This is obviously a must read (listen) to anyone concerned with humanity, our world, politics, anything that matters. There is an important revelation how corrupt a lot of the causes of everyday politics are. I would say it sets a baseline of the level of corruption which you just have to know and acknowledge, anything less is woefully naive and dangerously enabling to even more corruption.

However, the big question is whether the author can be trusted not to leave important things out, or subtly steer us readers away to look elsewhere than in the center of where all this corruption comes from. Is the author controlled opposition?

To answer this question, I got the second edition also now, the New Confessions, which has a new part 5, that talks about the more recent history but also includes some re-assessment of his previous assessment of the bigger picture. So, my final thoughts are not yet formed on this. But some preliminary things that I am concerned with ...
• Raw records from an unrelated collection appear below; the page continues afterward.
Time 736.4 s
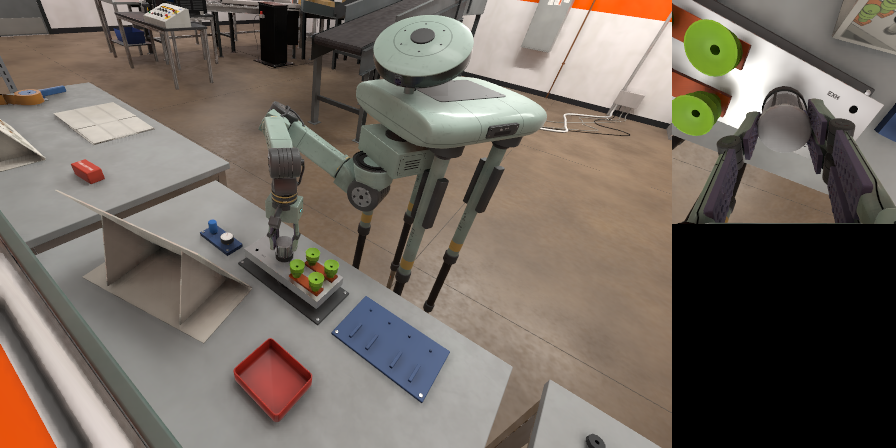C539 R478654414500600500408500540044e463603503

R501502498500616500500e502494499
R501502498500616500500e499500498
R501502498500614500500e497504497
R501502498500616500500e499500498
There is one missing piece that sticks out like a sore thumb: His early female coach -- what's her name? Claudine? -- she said "once you're in, you can never get out". While the author generally credits Claudine for speaking the (ugly) truth, this threat apparently hasn't materialized. The author has revisited or explained how this "you can never get out" would have come to pass, or why and how he managed to get out anyway? If indeed he has.

This is a big question that potentially puts the entire book into question. Is he writing with permission? Is he allowed to expose some facts that can't be denied anyway, while leaving out key issues so nobody would ask? Is he leading the reader on a path conveniently around the more damaging revelations and potentially back into the arms of the same people and forces that are running the EHM system, just at a new level now?
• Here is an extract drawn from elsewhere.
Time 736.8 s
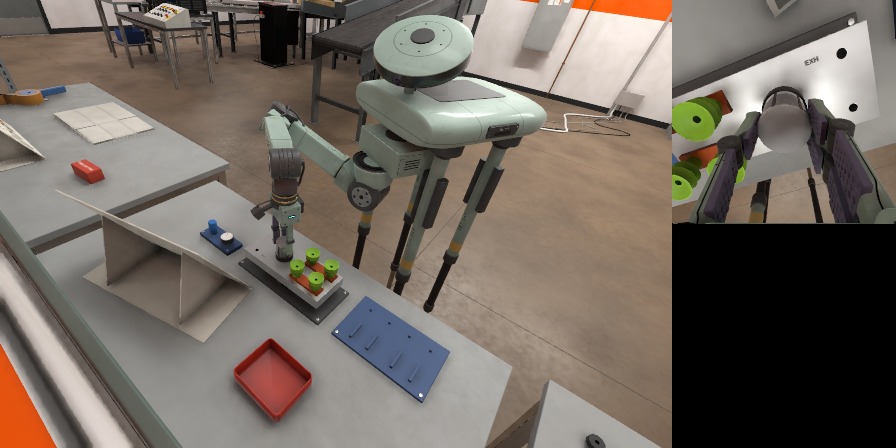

The author himself may not even be aware of this, just as he hasn't been aware of the ways the NSA initially probed and then used his personal weaknesses for their benefits. His crusade now might be conveniently sandboxed by those same people who let him do it now despite having the power and the motive to shut down revelation of such insider information.
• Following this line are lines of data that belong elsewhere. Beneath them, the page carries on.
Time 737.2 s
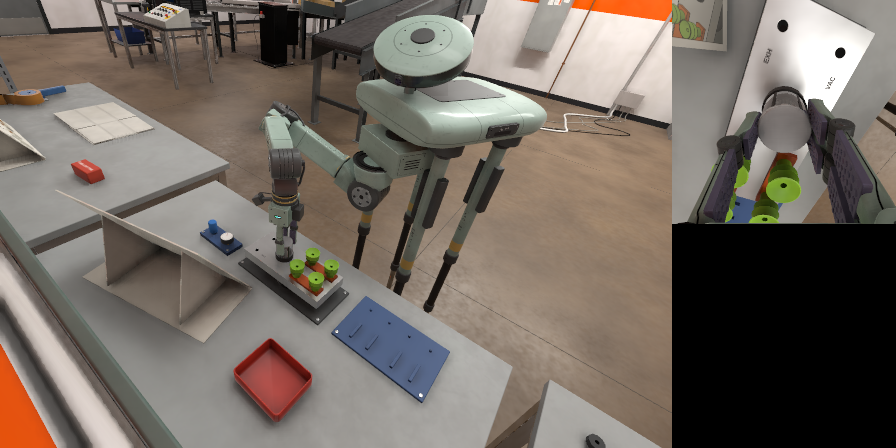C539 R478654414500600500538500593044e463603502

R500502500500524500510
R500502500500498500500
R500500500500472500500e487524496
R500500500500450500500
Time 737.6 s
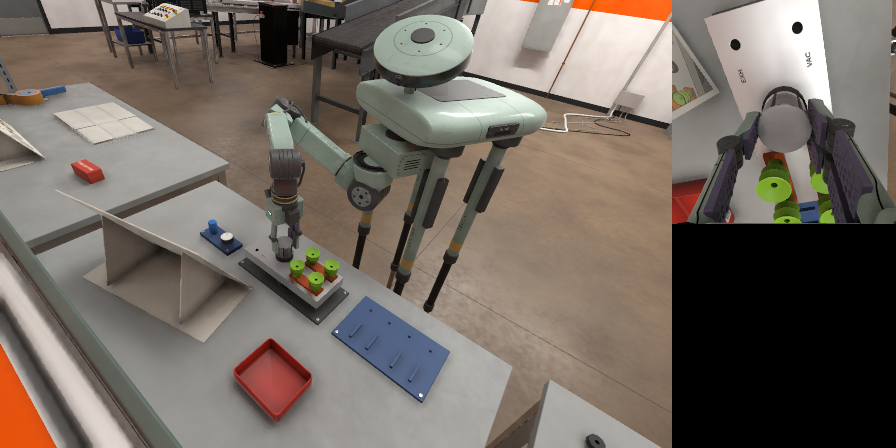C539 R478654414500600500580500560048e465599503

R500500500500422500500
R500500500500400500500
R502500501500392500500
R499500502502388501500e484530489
What strikes me -- and in part gives it away to me -- is the author's general use of leftist tropes of "social justice" and "sustainability", even feminist tropes, without any awareness that these causes have themselves been hijacked and perverted by the global empire, if not created by it in the first place. Especially the author's lack of questioning institutions and political systems, specifically saying that our institutions per se are not evil, that the evil is sort of an accident blamed on a mindset, which he repeats several times, that which believes all economic growth is good and that it is fine that people are being enslaved in sweat-shops. But I don't know anyone who says these things, rather, I hear a lot of big corporations and governments and the CIA now singing from the same sheet about "sustainable" growth and fairness and social justice, just like the author.

There is also the author's unquestioning view of NGOs as a force of good against evil empire and his general dismissal of the communist (and USSR empire) subversion that definitely was there in the 60's to 80's, and continues now in a decentralized way or from a headquarter other than Moscow. This makes me wonder that this man is half-reformed and half continues in the system and leading us to be critical to a controlled extent, but not beyond.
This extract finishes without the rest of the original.